In seminar we learned the term paracosm, of which a common definition is “a prolonged fantasy world invented by children,” that “can have a definite geography and language and history.”2  (Wordnet definition)  It is the kind of imagination we assume our students have as younger children and which fuels their play.  In fact, there is a difference in this psychological context between fantasy and imagination as explained by Serena Konkin.3  This distinction is relevant to classrooms like mine where trauma is likely.  The “imaginal instinct halts after trauma, whereupon fantasy takes over.”  Children can flee to their imaginations to escape physical and mental unhealthy and traumatic reality.  “A kind of imaginal muteness occurs, with the creative processes now only in service to defense rather than meaning.”  On the other hand, imagination is a creative source, allowing us to consider alternative emotions and outcomes, including “unicorns and future events.”  It is the source of creative design, solutions, and art, of every “made object.”4 (Brahic)  Research suggests that paracosm in childhood is associated with positive outcomes on cognitive development as well as adult success in a variety of fields.5 (Bernstein 421)  While certainly not the only measure of adult success, we can assume that the lack of exercised imagination may lead to less success.  Those young people have had the benefit of working out a variety of things.  “Childhood imagination can be seen both as a way to safely explore the real world and as a dress rehearsal for adult imagination,” arguably some of the most important uses of a child’s imagination.6 (Brahic)  Paracosm as a specific aspect of a child’s developing imagination relates, I think, to the genres we might associate with it, like fantasy and science fiction and our students’ willingness to read them.  However, I do not think the term has to be restrictive to young children and their fantasy worlds.  Our own students can create their own paracosms, re-make their own realities, and explore their imaginations now, as well. 

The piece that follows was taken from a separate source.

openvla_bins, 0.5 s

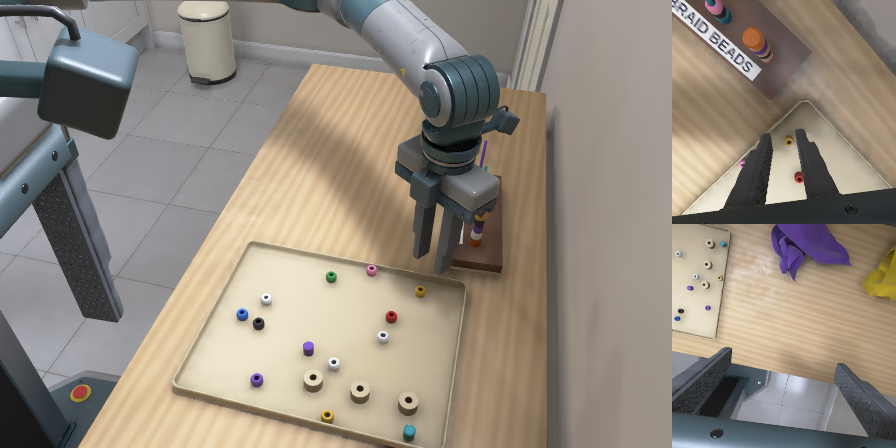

It turns out that this kind of creative imagination, as measured by a standard creative quotient (CQ) score has been declining among school children across the country since 1990.  In addition to the more personal obstructions individual students face in cultivating imaginative thought, nationally our school systems, curricula, and dependence on objective assessment have also been cited as culprits.7  (Bronson). 

This is a common problem in many of our urban classrooms—as verified by those represented in our seminar, from 1st grade through high school.  We perceive our own students to be challenged with restricted imagination in higher concentrations. What I see often lacking in my classroom adheres to Keiichi Takaya’s definition of imagination, when “a person has the ability and tendency to think of things in a way that is not tightly constrained by the actual, such as conventions, cultural norms, one’s habitual thought, and information given by others.”8 (Takaya/imag bk 23)  We know intuitively that restricted imagination and curiosity have negative effects on success in life and the classroom.  We see cleverness and creativity in the execution of their social media presence, but the content and message are startlingly similar from student to student, representing an urban vernacular with a set and shared set of values. Watching other young people’s parking lot fights over and over is a preferred use of free time at school.  I perceive a false ceiling that limits curiosity and creativity. Limitations in their learning, curiosity, and imaginative play and exploration persist through their teen years.  While their lives are measured out in small screens, the world they will grow into is all the time becoming more complex and demanding.